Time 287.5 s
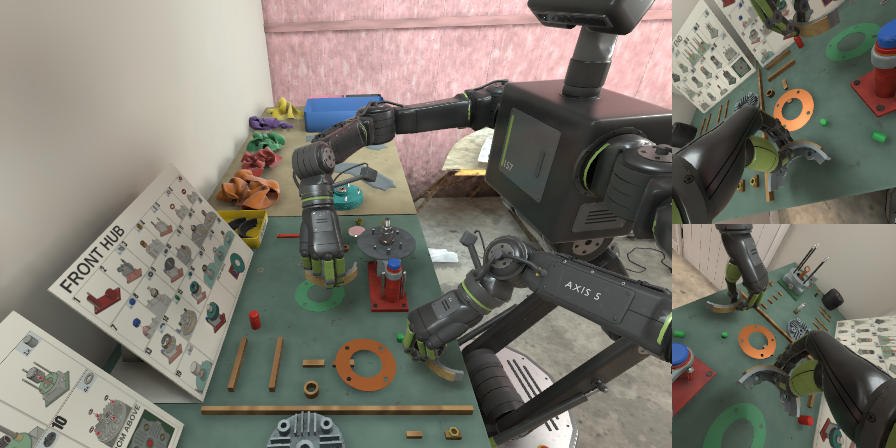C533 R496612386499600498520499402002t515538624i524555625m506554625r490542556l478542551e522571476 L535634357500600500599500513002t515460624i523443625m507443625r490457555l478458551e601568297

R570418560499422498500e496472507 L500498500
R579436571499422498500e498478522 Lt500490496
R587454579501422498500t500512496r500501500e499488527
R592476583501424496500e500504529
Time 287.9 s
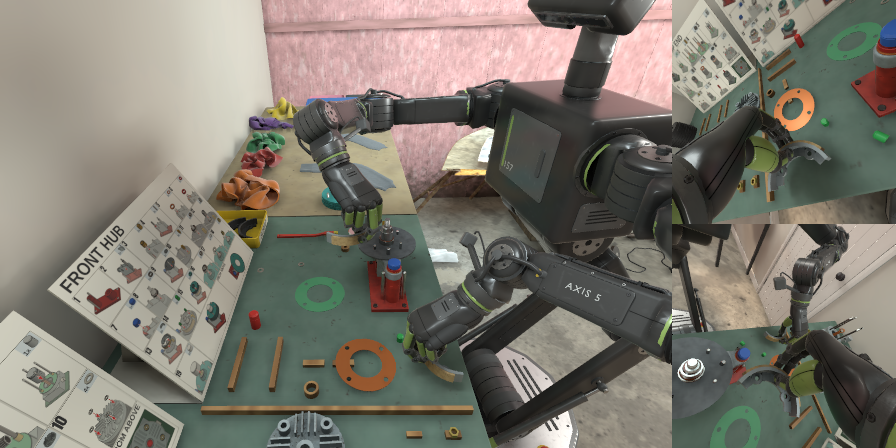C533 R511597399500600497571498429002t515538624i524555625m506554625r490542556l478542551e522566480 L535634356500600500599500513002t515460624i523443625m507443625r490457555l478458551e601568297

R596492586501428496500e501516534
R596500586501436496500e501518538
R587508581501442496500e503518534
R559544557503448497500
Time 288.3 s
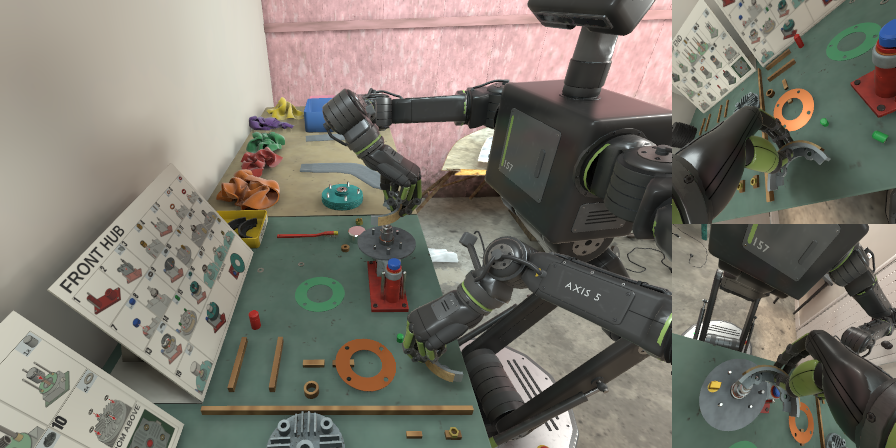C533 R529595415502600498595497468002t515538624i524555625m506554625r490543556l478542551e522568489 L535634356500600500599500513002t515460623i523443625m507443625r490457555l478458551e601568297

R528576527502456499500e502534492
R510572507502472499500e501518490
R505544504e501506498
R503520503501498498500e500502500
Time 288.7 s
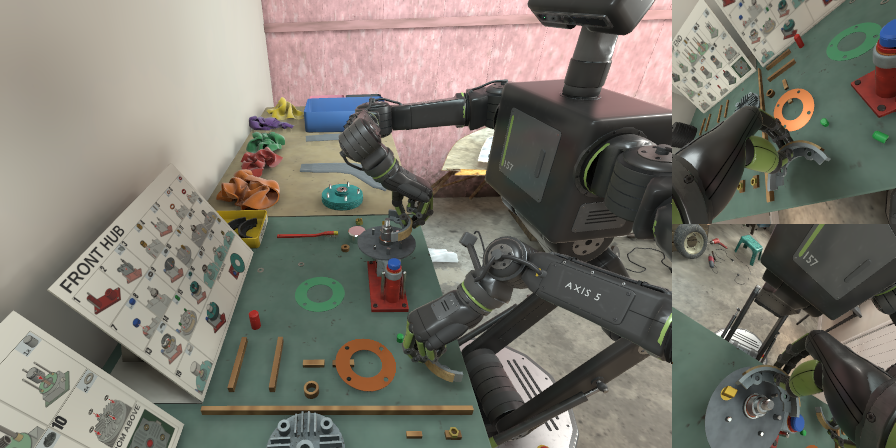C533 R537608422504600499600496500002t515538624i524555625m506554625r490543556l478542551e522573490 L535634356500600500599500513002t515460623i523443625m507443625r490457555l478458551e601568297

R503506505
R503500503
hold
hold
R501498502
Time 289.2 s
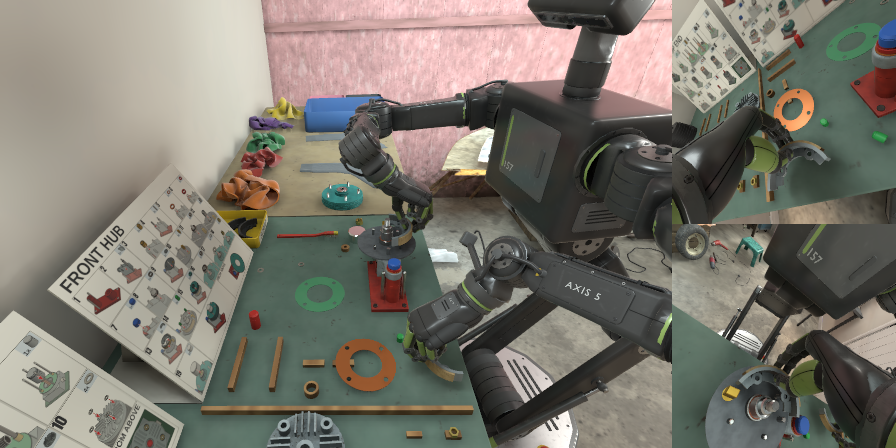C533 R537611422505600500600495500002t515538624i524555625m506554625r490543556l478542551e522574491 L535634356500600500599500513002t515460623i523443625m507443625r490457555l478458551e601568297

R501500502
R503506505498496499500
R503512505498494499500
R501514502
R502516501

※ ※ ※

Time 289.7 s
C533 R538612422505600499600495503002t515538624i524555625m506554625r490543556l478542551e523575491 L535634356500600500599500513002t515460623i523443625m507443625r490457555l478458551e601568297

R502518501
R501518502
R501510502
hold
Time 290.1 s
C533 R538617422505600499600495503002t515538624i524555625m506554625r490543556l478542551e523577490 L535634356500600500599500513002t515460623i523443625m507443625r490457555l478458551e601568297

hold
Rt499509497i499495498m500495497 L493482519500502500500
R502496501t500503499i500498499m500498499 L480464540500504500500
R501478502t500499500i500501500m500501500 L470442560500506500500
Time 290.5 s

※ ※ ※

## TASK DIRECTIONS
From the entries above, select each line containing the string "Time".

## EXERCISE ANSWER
Time 287.5 s
Time 287.9 s
Time 288.3 s
Time 288.7 s
Time 289.2 s
Time 289.7 s
Time 290.1 s
Time 290.5 s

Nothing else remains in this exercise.